The Chur Rhine Valley (Churer Rheintal, also commonly known as the Bündner Rheintal) is that part of Nordbünden through which the Rhine flows from the confluence of Anterior and Posterior Rhine near Reichenau to the cantonal border near Maienfeld and Fläsch. The plain of Bonaduz and Rhäzüns also belongs to the Chur Rhine Valley and forms its southern end. The valley is part of the Alpine Rhine natural landscape.

== Geographical features and divisions ==
The Chur Rhine Valley is divided into three sub-regions:

- the section from Reichenau to Chur, whose landscape is characterised by the tumas, isolated hillocks carried down during the great Flims rock avalanche 9400BP

- the area of the Five Villages

- the Bündner Herrschaft

Much of the right (east) side of the valley is dominated by a sequence of enormous conoidal debris fans, forming the Alpenrhein Cluster, one of the largest in the Alps after Vinschgau and Valtellina. There are first-tier 'alpine megafans' at Chur and Igis-Zizers, and second tier 'outsize fans' at Ems, Malans, Jenins, Maienfeld, Balzers and Mauren. Their anomalous scale from most but not all of the small side-catchments indicates largely catastrophic origins, after deglaciation. They now support rich farmland and vineyards, with scrub and forest where debris-flow activity continues.

== Climate ==
Climatically, the Chur Rhine Valley is one of the warmest and driest regions in the Canton of Grisons. It experiences föhn winds on a large number of days during the year.

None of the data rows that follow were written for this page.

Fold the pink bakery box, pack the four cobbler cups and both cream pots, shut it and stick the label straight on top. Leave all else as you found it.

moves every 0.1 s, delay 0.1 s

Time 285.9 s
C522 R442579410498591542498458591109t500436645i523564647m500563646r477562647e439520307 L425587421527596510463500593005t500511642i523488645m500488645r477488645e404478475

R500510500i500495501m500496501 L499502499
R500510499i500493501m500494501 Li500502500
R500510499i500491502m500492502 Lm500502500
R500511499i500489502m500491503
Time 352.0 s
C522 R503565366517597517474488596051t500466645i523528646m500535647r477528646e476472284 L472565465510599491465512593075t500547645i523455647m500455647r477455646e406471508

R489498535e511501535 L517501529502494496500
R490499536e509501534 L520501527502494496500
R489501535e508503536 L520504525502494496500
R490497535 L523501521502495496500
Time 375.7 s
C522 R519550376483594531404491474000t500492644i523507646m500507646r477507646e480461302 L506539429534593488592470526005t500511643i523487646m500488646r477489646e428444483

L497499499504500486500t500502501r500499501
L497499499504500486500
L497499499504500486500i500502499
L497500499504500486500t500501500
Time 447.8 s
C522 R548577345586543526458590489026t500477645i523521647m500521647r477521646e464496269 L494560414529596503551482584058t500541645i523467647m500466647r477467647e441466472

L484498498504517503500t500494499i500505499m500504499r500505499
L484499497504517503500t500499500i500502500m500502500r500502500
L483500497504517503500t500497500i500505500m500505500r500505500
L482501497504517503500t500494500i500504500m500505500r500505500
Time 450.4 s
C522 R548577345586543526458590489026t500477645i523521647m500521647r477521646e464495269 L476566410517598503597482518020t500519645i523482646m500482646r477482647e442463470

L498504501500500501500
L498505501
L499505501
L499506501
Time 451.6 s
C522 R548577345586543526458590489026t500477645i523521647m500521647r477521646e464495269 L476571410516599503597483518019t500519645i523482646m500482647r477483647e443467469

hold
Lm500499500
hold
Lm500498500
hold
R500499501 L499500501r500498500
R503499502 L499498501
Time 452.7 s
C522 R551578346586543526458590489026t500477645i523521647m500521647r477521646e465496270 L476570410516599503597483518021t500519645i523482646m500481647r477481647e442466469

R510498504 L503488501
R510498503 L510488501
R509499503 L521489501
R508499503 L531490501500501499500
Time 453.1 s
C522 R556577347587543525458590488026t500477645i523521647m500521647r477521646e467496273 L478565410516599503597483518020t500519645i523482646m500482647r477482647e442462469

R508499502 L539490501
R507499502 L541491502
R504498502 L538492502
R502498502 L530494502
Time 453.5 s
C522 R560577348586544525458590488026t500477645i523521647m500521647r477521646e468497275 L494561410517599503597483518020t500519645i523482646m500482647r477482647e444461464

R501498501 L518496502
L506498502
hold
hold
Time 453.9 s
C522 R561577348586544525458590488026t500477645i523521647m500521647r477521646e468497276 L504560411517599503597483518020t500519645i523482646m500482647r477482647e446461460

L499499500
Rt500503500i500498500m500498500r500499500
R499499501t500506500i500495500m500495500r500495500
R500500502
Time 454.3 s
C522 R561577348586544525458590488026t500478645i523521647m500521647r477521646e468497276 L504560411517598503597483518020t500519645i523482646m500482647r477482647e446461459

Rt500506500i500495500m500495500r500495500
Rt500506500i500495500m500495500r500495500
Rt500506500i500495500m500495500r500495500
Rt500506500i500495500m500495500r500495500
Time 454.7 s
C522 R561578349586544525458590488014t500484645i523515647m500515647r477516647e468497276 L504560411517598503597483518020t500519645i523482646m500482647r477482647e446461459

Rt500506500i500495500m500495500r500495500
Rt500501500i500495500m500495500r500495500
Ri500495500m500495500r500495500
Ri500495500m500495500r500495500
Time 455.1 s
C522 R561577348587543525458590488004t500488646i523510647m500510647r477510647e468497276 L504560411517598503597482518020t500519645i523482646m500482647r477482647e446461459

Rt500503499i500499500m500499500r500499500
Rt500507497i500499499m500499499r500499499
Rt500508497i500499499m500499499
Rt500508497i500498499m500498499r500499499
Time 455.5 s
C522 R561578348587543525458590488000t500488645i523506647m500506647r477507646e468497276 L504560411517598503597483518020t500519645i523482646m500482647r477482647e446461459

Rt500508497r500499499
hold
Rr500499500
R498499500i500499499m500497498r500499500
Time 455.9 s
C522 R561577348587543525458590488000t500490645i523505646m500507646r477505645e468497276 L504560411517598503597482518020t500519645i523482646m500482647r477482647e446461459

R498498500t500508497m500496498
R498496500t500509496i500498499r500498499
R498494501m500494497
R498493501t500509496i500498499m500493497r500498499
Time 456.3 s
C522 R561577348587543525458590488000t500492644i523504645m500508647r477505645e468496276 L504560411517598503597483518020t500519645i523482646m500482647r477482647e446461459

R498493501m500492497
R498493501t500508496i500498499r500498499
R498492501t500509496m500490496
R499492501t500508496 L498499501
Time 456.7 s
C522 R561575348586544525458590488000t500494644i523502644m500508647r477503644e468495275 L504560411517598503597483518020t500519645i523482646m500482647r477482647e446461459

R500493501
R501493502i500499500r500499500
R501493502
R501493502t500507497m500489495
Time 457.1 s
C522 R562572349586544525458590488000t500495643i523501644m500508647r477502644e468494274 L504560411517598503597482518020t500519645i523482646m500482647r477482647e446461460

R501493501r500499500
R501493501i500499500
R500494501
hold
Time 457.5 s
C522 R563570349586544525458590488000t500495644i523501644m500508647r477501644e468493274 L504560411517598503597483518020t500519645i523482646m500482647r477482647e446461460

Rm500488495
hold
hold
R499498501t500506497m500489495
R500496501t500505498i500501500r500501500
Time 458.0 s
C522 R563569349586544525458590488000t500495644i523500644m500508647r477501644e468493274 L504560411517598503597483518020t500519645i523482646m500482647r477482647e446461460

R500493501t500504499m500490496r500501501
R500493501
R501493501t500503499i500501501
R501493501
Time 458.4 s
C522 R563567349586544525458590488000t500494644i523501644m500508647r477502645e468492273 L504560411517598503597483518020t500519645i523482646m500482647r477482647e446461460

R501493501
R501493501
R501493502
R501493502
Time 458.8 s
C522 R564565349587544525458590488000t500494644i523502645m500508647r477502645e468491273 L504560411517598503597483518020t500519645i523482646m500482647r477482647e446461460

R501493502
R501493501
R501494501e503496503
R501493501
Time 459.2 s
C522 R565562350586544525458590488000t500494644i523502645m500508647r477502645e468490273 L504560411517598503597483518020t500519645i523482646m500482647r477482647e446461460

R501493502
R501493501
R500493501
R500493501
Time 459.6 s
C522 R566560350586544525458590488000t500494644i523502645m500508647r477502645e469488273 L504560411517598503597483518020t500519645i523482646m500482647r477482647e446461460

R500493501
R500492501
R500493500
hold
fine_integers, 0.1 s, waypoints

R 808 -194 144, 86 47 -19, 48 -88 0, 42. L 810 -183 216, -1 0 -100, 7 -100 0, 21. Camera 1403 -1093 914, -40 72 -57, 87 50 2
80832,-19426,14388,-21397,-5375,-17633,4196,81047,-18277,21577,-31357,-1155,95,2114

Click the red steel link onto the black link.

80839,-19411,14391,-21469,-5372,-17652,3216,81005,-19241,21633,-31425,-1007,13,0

== Language and population ==
Most of the population speak Bündner German (in Chur the variant of Chur German). In Rhäzüns and especially in Domat/Ems they also speak Romansh.

In recent years, the settlements of the Chur Rhine Valley have increasingly grown together into an urban region around the central town of Chur.

== Media ==
Regional daily newspapers in the area are the Bündner Tagblatt and Südostschweiz. In the Bündner Herrschaft, the local papers are the Prättigauer und Herrschäftler and in the southern part of the Bündner Rhine Valley, the Ruinaulta (called the Rhiiblatt until late 2013).
The periodicals, Terra Grischuna and Rheinfluss, deal with the Chur Rhine Valley in terms of cultural and natural history.